Transient exposure to elevated shear forces pre-activates platelets for enhanced downstream adhesion, but how far downstream these priming effects persist is not known. We found that platelet adhesion to downstream capture region containing one of the three immobilized platelet binding proteins: fibrinogen, collagen, or von Willebrand factor, changed after platelets flowed through an upstream stenotic region. These platelet capture regions were placed at three different distances from the upstream stenotic region. Platelet adhesion increased with the increase of upstream wall shear rates from 1620 s-1 to 11560 s-1 for all three proteins, but only the adhesion to fibrinogen increased significantly with the distance between the upstream stenotic region and downstream capture region. Platelet adhesion to collagen remained essentially independent on the distance and adhesion to von Willebrand factor marginally increased with the distance after transient platelet exposure to higher upstream shear rates.

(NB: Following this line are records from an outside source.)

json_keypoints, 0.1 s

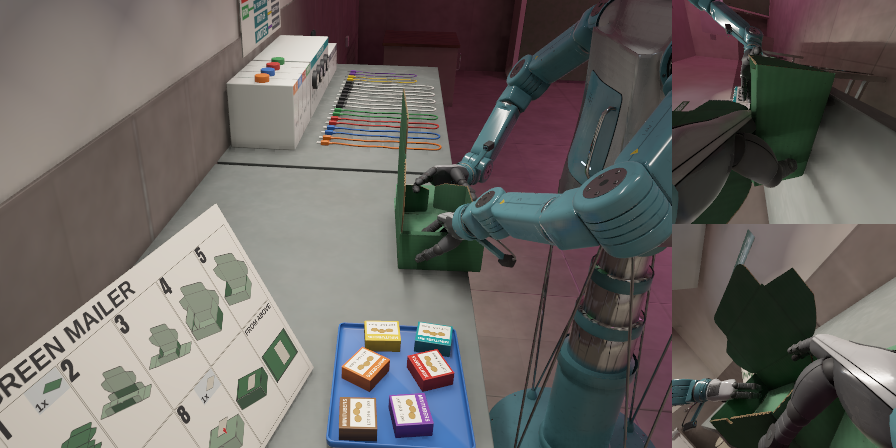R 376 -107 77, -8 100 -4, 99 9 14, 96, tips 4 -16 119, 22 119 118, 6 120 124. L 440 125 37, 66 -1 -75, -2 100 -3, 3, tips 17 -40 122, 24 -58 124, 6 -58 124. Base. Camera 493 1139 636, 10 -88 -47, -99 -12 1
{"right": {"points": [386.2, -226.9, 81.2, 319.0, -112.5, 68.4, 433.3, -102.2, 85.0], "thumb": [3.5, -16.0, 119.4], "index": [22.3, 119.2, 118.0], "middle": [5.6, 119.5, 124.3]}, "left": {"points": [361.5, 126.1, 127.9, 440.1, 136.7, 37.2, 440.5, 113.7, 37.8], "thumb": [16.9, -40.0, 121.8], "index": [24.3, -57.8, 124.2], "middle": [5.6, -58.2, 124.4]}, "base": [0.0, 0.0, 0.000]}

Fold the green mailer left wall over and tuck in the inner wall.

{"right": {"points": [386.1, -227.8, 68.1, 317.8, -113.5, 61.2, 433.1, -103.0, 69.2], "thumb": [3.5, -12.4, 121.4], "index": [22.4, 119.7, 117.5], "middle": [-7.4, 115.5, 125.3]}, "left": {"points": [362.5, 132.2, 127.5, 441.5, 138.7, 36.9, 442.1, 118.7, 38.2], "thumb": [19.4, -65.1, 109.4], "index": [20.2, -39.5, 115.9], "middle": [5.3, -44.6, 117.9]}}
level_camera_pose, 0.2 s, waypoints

The results implied that the activation of fibrinogen receptor GPIIb/IIIa by transient exposure to high upstream wall shear rates progresses in a time-dependent manner during the flow of platelets to the downstream capture regions. The highly elevated upstream wall shear rate of 11560 s-1 altered the morphology of many platelets adhered to downstream fibrinogen from their native ellipsoidal to spread circular form. The platelet shape analysis showed that longest periods of post-stenotic flow increased the surface coverage fraction of ellipsoidal platelet population and decreased the surface coverage fraction of fully spread platelets on fibrinogen after both elevated upstream wall shear rates.